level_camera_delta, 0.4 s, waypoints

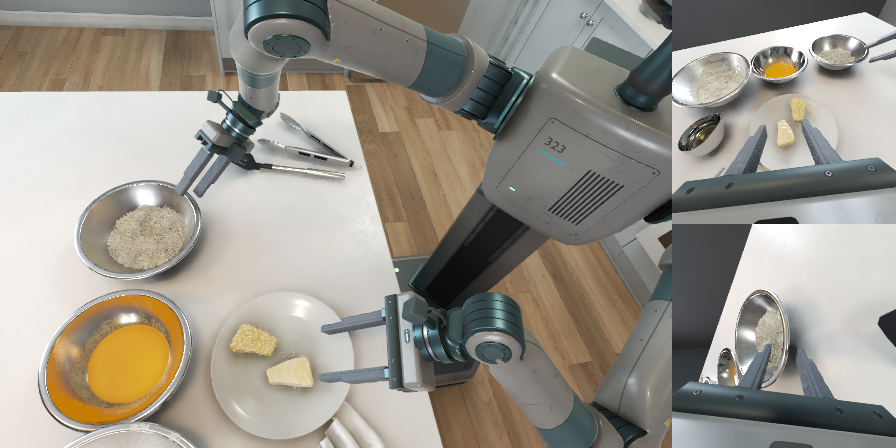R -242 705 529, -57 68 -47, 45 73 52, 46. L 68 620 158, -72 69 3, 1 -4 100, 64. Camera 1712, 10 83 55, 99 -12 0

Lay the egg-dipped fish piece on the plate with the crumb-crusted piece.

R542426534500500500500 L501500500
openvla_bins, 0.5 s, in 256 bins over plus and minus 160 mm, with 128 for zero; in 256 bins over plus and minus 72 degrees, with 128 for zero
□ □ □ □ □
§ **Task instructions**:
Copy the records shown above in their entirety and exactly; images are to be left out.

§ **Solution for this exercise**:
level_camera_delta, 0.4 s, waypoints

R -242 705 529, -57 68 -47, 45 73 52, 46. L 68 620 158, -72 69 3, 1 -4 100, 64. Camera 1712, 10 83 55, 99 -12 0

Lay the egg-dipped fish piece on the plate with the crumb-crusted piece.

R542426534500500500500 L501500500
openvla_bins, 0.5 s, in 256 bins over plus and minus 160 mm, with 128 for zero; in 256 bins over plus and minus 72 degrees, with 128 for zero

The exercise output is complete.